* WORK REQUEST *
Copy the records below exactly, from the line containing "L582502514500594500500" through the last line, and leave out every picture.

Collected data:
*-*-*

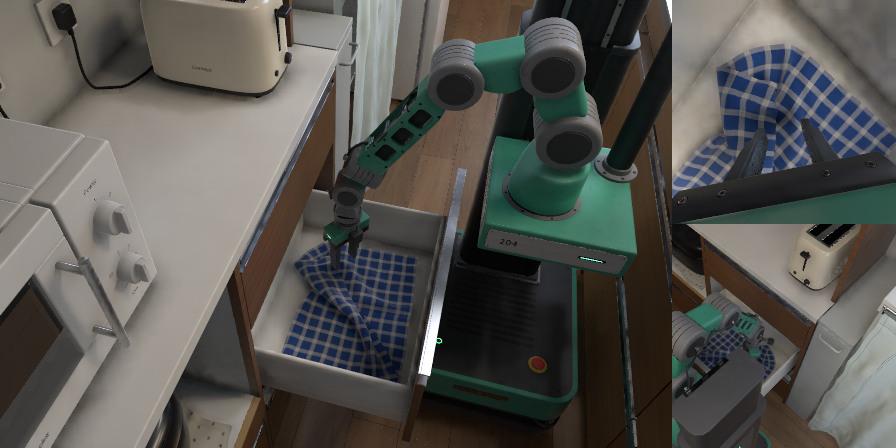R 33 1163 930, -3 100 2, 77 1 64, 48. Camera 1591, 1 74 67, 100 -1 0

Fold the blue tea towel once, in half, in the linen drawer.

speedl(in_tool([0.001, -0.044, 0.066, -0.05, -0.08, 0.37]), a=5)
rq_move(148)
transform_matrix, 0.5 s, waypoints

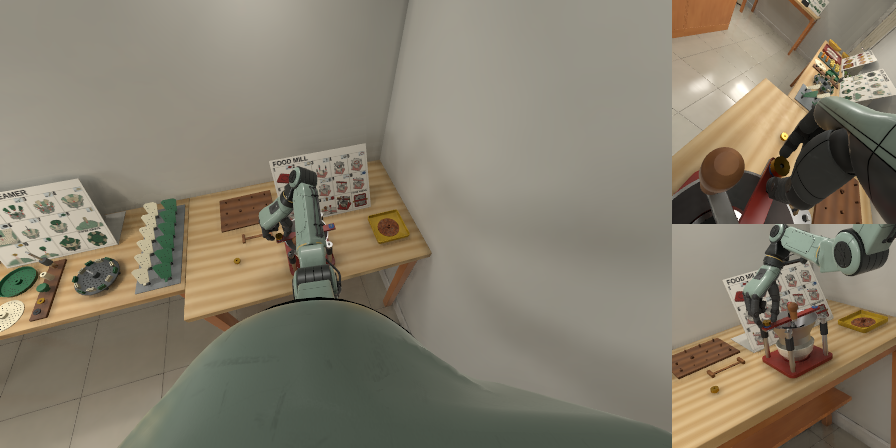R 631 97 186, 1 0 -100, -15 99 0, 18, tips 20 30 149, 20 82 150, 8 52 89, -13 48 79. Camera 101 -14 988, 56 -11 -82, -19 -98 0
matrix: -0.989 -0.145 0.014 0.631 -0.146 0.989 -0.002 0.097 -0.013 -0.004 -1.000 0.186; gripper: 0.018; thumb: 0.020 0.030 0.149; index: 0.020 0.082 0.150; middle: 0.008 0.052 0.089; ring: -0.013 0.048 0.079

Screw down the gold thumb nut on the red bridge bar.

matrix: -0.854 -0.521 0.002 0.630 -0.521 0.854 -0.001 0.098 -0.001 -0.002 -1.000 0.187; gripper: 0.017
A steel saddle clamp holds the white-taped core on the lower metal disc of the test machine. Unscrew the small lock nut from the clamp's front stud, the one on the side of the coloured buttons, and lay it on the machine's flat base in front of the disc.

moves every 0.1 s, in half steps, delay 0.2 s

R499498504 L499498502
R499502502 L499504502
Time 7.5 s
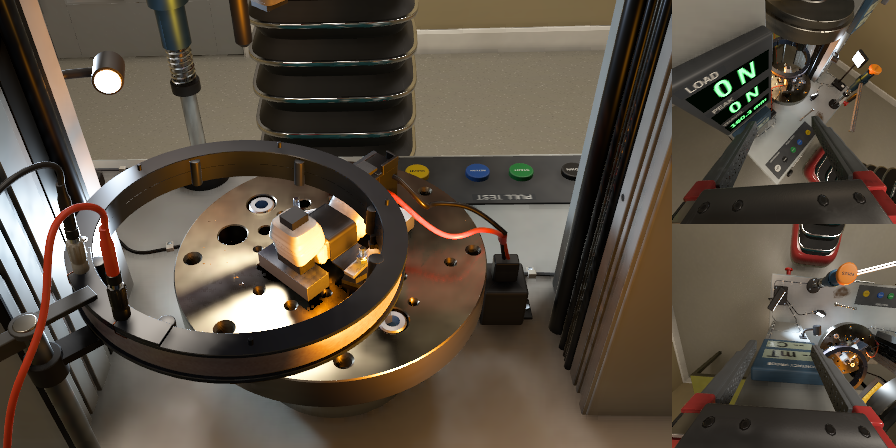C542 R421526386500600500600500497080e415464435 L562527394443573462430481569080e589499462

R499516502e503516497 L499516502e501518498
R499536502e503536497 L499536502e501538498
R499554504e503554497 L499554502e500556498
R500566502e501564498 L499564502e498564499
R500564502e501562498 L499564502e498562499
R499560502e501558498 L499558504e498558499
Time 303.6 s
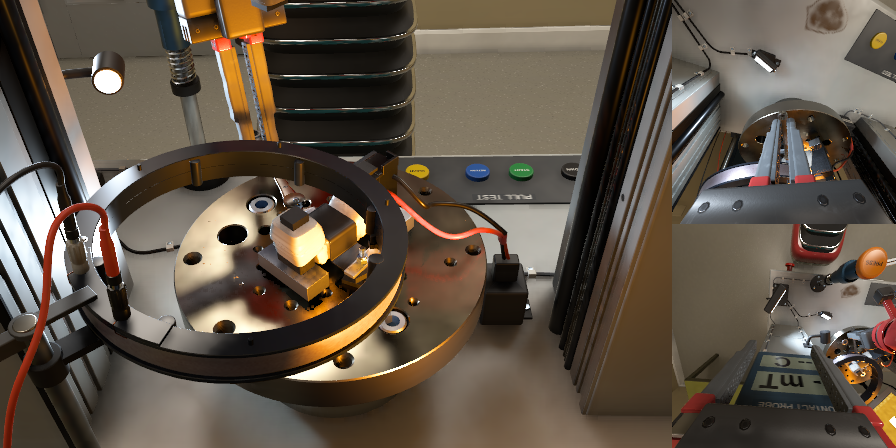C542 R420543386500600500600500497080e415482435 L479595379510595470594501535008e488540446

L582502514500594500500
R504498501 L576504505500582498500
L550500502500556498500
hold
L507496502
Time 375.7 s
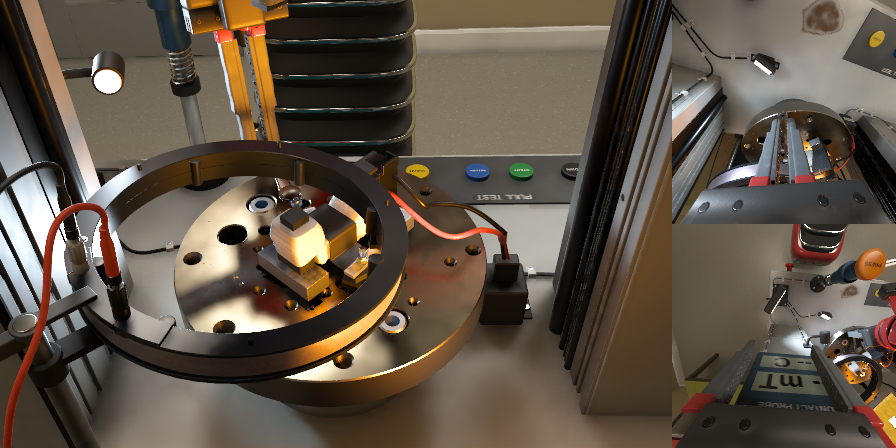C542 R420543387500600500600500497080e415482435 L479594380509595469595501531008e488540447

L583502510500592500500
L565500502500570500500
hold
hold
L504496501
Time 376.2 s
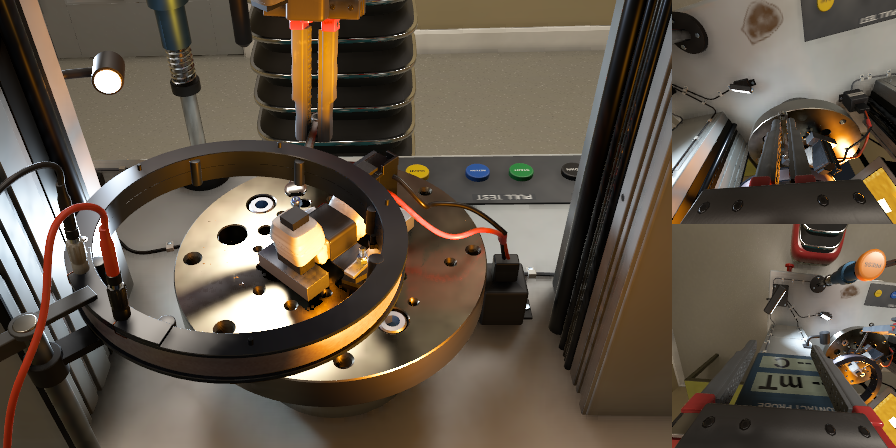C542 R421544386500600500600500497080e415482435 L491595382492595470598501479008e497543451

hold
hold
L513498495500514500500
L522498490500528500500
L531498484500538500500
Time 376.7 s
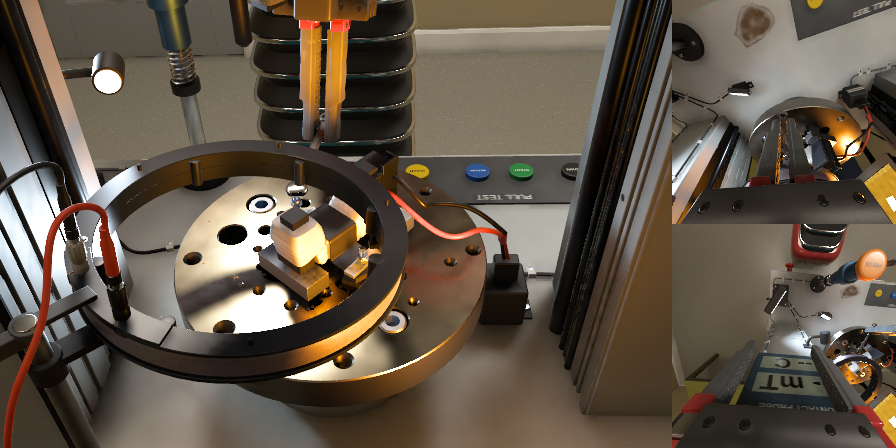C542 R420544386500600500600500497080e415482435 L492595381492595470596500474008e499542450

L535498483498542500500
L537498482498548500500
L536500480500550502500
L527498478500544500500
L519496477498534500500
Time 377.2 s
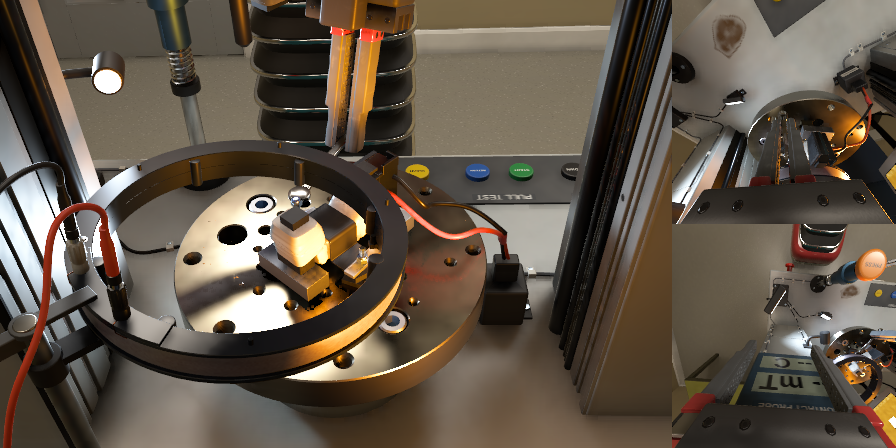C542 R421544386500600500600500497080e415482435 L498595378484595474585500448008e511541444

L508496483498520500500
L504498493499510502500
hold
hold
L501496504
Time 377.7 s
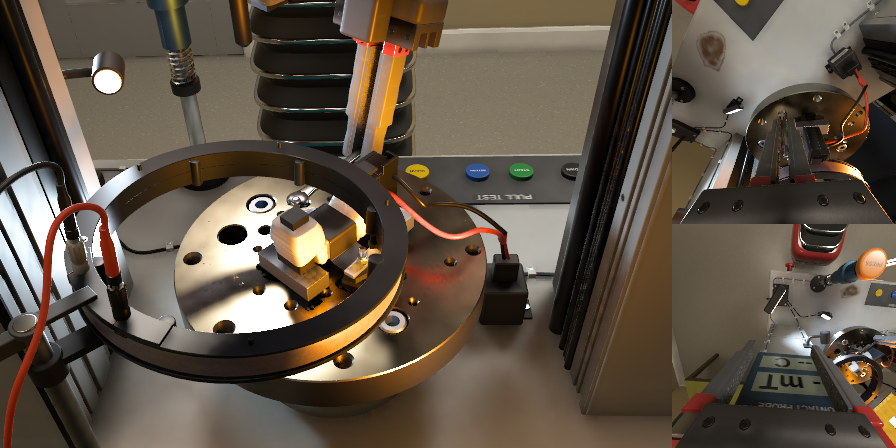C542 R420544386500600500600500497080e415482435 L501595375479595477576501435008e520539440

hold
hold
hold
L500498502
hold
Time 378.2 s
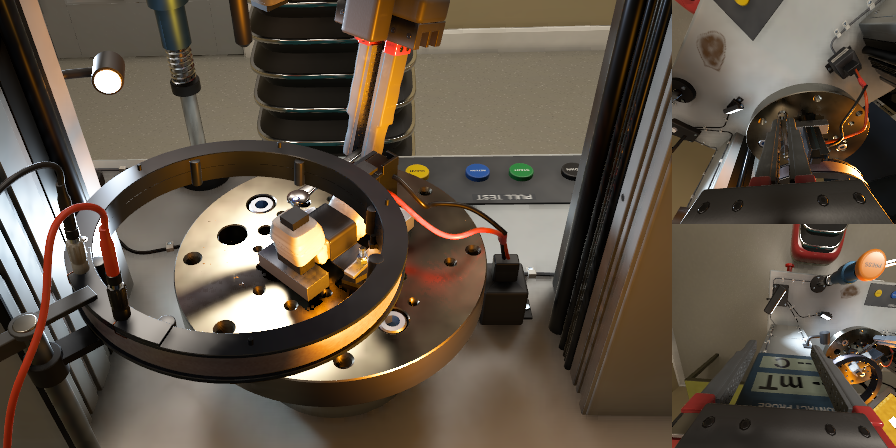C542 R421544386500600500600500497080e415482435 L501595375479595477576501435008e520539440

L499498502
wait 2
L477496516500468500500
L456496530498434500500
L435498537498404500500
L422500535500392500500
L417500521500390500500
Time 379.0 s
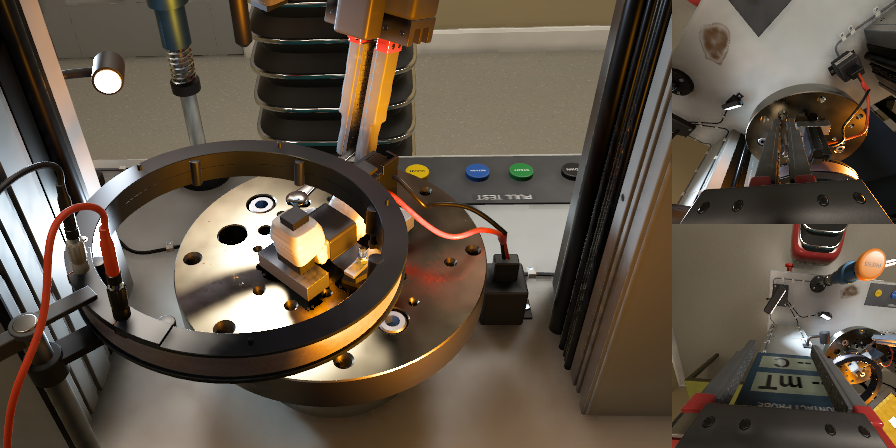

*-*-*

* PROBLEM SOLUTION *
L582502514500594500500
R504498501 L576504505500582498500
L550500502500556498500
hold
L507496502
Time 375.7 s
C542 R420543387500600500600500497080e415482435 L479594380509595469595501531008e488540447

L583502510500592500500
L565500502500570500500
hold
hold
L504496501
Time 376.2 s
C542 R421544386500600500600500497080e415482435 L491595382492595470598501479008e497543451

hold
hold
L513498495500514500500
L522498490500528500500
L531498484500538500500
Time 376.7 s
C542 R420544386500600500600500497080e415482435 L492595381492595470596500474008e499542450

L535498483498542500500
L537498482498548500500
L536500480500550502500
L527498478500544500500
L519496477498534500500
Time 377.2 s
C542 R421544386500600500600500497080e415482435 L498595378484595474585500448008e511541444

L508496483498520500500
L504498493499510502500
hold
hold
L501496504
Time 377.7 s
C542 R420544386500600500600500497080e415482435 L501595375479595477576501435008e520539440

hold
hold
hold
L500498502
hold
Time 378.2 s
C542 R421544386500600500600500497080e415482435 L501595375479595477576501435008e520539440

L499498502
wait 2
L477496516500468500500
L456496530498434500500
L435498537498404500500
L422500535500392500500
L417500521500390500500
Time 379.0 s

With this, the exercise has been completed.